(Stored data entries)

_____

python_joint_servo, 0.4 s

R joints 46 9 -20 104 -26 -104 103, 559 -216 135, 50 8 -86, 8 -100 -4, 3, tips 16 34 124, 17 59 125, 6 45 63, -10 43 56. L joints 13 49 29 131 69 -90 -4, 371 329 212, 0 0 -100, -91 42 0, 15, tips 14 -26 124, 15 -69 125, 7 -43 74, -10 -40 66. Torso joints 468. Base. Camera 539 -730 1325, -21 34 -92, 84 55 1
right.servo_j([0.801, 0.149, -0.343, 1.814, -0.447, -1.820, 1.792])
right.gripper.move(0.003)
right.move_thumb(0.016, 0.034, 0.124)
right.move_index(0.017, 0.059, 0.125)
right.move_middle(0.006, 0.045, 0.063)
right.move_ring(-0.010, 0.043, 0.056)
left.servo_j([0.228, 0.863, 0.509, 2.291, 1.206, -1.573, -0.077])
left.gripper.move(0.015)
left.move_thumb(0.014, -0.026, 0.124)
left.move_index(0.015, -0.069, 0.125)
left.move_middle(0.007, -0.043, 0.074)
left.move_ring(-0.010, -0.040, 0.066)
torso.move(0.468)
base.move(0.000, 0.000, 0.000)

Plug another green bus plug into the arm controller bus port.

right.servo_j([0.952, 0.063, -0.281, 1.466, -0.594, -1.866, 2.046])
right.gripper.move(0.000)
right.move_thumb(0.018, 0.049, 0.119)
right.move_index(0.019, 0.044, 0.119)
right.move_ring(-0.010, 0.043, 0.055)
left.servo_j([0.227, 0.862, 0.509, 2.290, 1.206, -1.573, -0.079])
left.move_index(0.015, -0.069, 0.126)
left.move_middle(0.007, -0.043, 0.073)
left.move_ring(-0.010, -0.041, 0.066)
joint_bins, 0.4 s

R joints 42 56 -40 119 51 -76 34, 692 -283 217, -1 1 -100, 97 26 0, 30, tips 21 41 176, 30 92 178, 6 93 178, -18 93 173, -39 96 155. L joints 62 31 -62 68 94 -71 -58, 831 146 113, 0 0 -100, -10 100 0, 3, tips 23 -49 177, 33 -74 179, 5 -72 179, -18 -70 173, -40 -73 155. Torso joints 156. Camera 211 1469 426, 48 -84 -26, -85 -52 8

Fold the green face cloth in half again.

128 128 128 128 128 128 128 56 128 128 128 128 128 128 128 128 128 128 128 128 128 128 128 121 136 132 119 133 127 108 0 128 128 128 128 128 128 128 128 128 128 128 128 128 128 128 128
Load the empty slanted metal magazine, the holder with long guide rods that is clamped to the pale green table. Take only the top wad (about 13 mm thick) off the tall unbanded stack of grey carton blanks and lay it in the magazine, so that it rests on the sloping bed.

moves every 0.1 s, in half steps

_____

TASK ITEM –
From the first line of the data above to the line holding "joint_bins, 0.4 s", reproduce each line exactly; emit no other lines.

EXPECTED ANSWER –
python_joint_servo, 0.4 s

R joints 46 9 -20 104 -26 -104 103, 559 -216 135, 50 8 -86, 8 -100 -4, 3, tips 16 34 124, 17 59 125, 6 45 63, -10 43 56. L joints 13 49 29 131 69 -90 -4, 371 329 212, 0 0 -100, -91 42 0, 15, tips 14 -26 124, 15 -69 125, 7 -43 74, -10 -40 66. Torso joints 468. Base. Camera 539 -730 1325, -21 34 -92, 84 55 1
right.servo_j([0.801, 0.149, -0.343, 1.814, -0.447, -1.820, 1.792])
right.gripper.move(0.003)
right.move_thumb(0.016, 0.034, 0.124)
right.move_index(0.017, 0.059, 0.125)
right.move_middle(0.006, 0.045, 0.063)
right.move_ring(-0.010, 0.043, 0.056)
left.servo_j([0.228, 0.863, 0.509, 2.291, 1.206, -1.573, -0.077])
left.gripper.move(0.015)
left.move_thumb(0.014, -0.026, 0.124)
left.move_index(0.015, -0.069, 0.125)
left.move_middle(0.007, -0.043, 0.074)
left.move_ring(-0.010, -0.040, 0.066)
torso.move(0.468)
base.move(0.000, 0.000, 0.000)

Plug another green bus plug into the arm controller bus port.

right.servo_j([0.952, 0.063, -0.281, 1.466, -0.594, -1.866, 2.046])
right.gripper.move(0.000)
right.move_thumb(0.018, 0.049, 0.119)
right.move_index(0.019, 0.044, 0.119)
right.move_ring(-0.010, 0.043, 0.055)
left.servo_j([0.227, 0.862, 0.509, 2.290, 1.206, -1.573, -0.079])
left.move_index(0.015, -0.069, 0.126)
left.move_middle(0.007, -0.043, 0.073)
left.move_ring(-0.010, -0.041, 0.066)
joint_bins, 0.4 s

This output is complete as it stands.